I was watching this thread, hoping to see what others had to say.

All I could determine was that $\dot{x}(L-x) = \text{constant}$ or:
$$\frac{\partial}{\partial t}\left(\dot{x}(L-x)\right) = 0$$
$$(L-x)\frac{\partial}{\partial t}\left(\dot{x}\right) + \dot{x}\frac{\partial}{\partial t}\left(L-x\right) = 0$$
$$(L-x)\ddot{x} - \dot{x}^2 = 0$$
Therefore, you function $v(t)$ would be:
$$v(t) = \dot{x} = \sqrt{(L-x)\ddot{x}}$$
According to Wolfram the following functions $x(t)$ would satisfy this condition:

View attachment 281457
View attachment 281458​

so by applying boundary conditions, I get x(t)= L(1-(t/T)^0.5)
v(t) = dx(t)/dt = -0.5L*T^0.5*t^(-0.5)
But it seems that power P(t) still a function of time.

 

[cairoliu]

Also wish get constant power from a compressed air cylinder, is it analogy to release energy in compressed spring?
Having the answer to the said spring problem, may help fix how to isothermally control the piston displacement in cylinders of Compressed Air Energy Storage system.

 

[cairoliu]

so by applying boundary conditions, I get x(t)= L(1-(t/T)^0.5)
v(t) = dx(t)/dt = -0.5L*T^0.5*t^(-0.5)
But it seems that power P(t) still a function of time.

I made mistake.
It should be:
v(t) = dx(t)/dt = -0.5L*(T*t)^(-0.5)
so P(t) = k*(L- x)*v(t) = -(0.5*k*L^2)/T, constant now.
And 0.5*k*L^2 is just the total energy stored in the spring.
so averaged by the retardation time T, it does get constant power. Really make physical sense!
The negative speed means spring bounce load back -x direction, and in fact I mistakingly use the +x dirction for the bounce force; if I fix it, then power is correctively positive.
The 2nd solution

cannot meet boundary conditions, so it is abandoned.
Good job, dear Jack Action!

 

[cairoliu]

You could use a mechanism to make the spring (or any other elastic source of force) output more linear regarding force and work.
However, it is not achievable for power, I believe, because the output speed (linear or rotational) will always suffer, even when the force or torque could be kept more or less constant.

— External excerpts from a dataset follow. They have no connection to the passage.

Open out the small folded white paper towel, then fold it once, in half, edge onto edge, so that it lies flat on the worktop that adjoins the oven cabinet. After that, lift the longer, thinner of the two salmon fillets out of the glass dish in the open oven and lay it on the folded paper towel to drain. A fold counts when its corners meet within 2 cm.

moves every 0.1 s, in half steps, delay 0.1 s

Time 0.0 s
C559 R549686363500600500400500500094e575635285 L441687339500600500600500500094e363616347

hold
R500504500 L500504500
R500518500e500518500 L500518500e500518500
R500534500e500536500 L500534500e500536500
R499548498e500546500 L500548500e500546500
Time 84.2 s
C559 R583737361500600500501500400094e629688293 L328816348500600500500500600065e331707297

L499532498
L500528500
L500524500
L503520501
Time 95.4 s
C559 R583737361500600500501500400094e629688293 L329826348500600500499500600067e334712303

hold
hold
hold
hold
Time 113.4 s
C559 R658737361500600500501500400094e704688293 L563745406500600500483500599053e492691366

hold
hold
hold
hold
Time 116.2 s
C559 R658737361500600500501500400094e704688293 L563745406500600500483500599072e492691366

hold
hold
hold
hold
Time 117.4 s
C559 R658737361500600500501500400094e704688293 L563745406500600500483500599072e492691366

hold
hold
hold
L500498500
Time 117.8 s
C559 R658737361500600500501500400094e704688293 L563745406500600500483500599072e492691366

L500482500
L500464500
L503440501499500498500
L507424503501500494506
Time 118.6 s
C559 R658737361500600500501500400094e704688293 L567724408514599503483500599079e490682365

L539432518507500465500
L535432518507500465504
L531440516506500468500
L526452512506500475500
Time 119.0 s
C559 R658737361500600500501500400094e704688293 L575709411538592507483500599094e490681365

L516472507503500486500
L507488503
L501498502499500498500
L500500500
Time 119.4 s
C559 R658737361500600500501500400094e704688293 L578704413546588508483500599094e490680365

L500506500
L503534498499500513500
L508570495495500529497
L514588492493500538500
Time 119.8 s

You could however, accumulate the potential energy of the work done by the spring, in order to used later at constant power.
Let's say, your spring pumps water into a reservoir for later use in a turbine.

View attachment 281459

View attachment 281460

Sounds physically OK, but dodges math problem.
In engineering, I think, it needs flywheel and feedback to make it work, unlike Jack's solution without temporary energy buffering and recovering by feedback loop.
Engineering Jack's solution is not easy too, it may need computer assistance to accurately control retardation for the calculated real time displacement.

 

[sophiecentaur]

In engineering, I think, it needs flywheel and feedback to make it work,

Steam engines used to use a 'governor' to control the power delivered. This worked by adjusting the steam admitted. In the case of the spring problem, a similar centrifugal mechanism could control the angle of a cam (as shown above).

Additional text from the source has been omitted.